Nova Scotia

Fourth British sailor accused of sexual assault won't be going to trial

Nova Scotia prosecutors have decided not to proceed with a sexual assault trial against one of four British sailors accused of gang raping a Halifax woman in April 2015. The sailors were in town for a military hockey tournament when the alleged sexual assault took place.

Crown declined to revive charges against Simon Radford, but said there was no realistic prospect of conviction

The alleged assault happened at CFB Shearwater in Eastern Passage, N.S. (CBC)

Nova Scotia prosecutors have decided not to proceed with a sexual assault trial against one of four British sailors accused of gang raping a Halifax woman in April 2015.

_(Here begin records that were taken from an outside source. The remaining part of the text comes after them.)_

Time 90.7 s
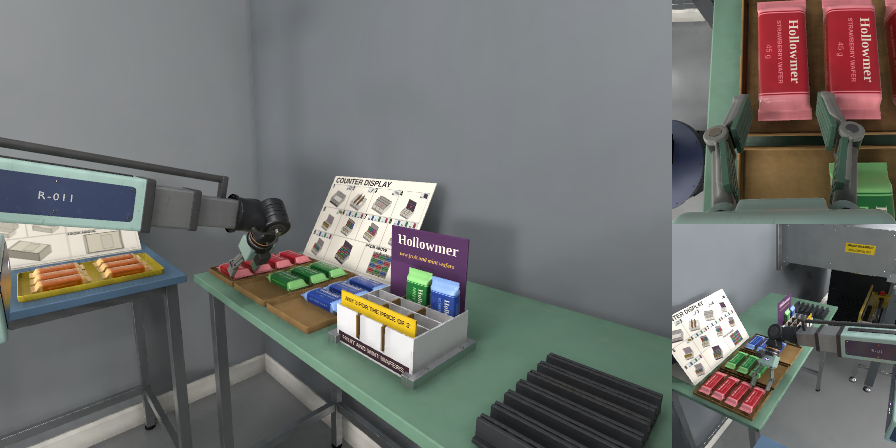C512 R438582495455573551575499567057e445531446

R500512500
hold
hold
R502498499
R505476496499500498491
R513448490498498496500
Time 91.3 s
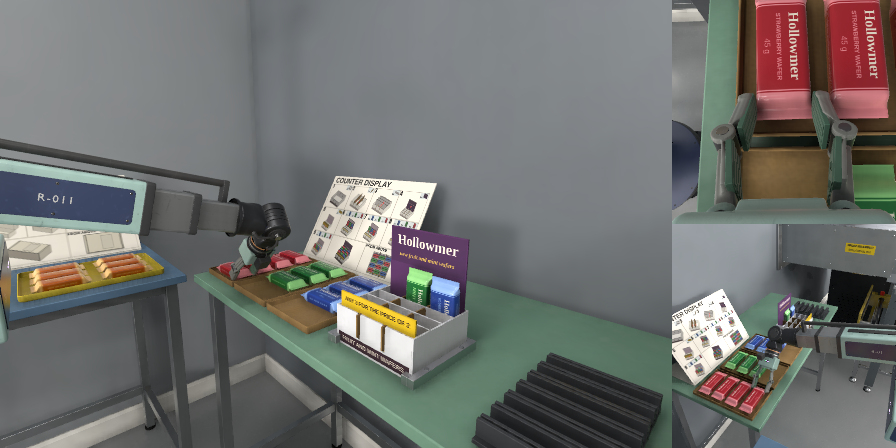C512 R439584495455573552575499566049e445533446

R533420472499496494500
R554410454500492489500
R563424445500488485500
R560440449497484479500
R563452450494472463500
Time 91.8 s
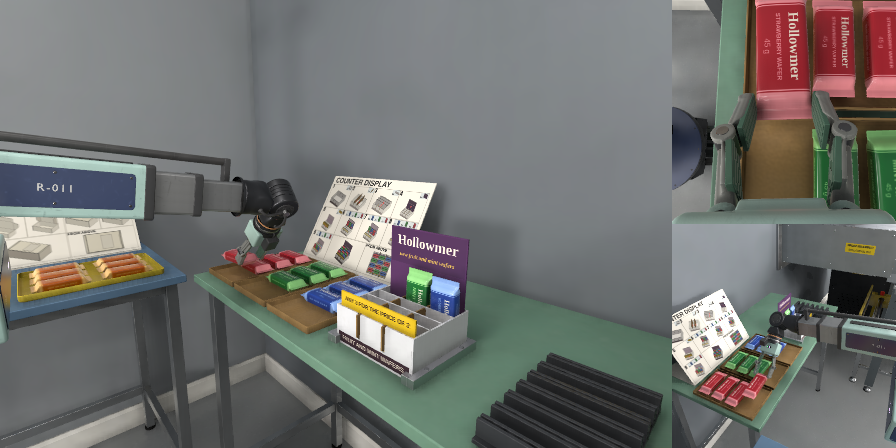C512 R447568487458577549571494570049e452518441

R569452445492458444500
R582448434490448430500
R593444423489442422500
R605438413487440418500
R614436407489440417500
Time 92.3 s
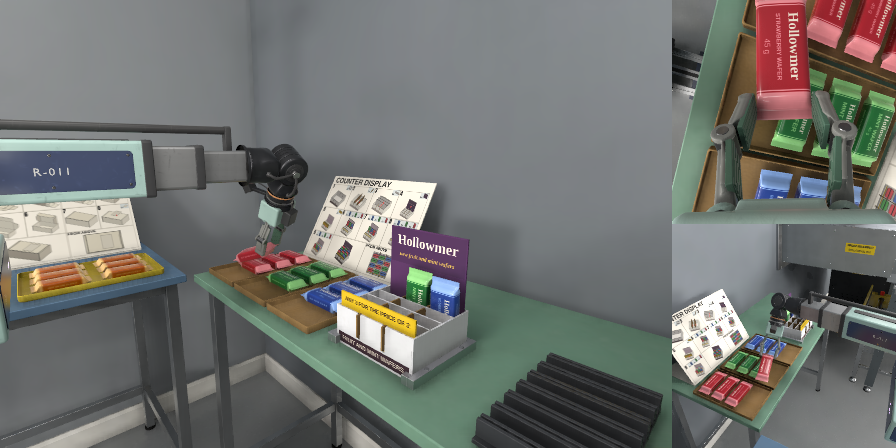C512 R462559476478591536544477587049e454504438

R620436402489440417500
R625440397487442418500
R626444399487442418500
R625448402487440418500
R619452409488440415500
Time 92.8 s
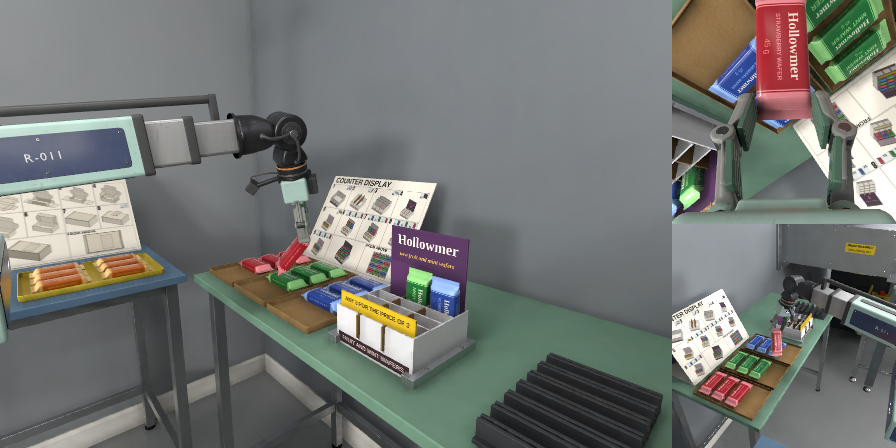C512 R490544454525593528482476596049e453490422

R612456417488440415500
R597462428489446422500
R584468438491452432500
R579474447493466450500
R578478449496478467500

A spokesperson for the Public Prosecution Service said the decision was made because there was no realistic prospect of conviction.

The Crown had until Tuesday to revive charges against Simon Radford and opted not to do so.

Last September, Radford was in a British hospital recovering from complications from surgery. He was supposed to be standing trial alongside a fellow sailor, Darren Smalley, in a Halifax courtroom, facing charges of sexual assault and sexual assault causing bodily harm.

Smalley, Radford and two other sailors were part of a British navy hockey team that was in Nova Scotia in April 2015 playing in a military hockey tournament at 12 Wing Shearwater in Eastern Passage. A Halifax woman alleges she was gang raped by the sailors in barracks at the military base.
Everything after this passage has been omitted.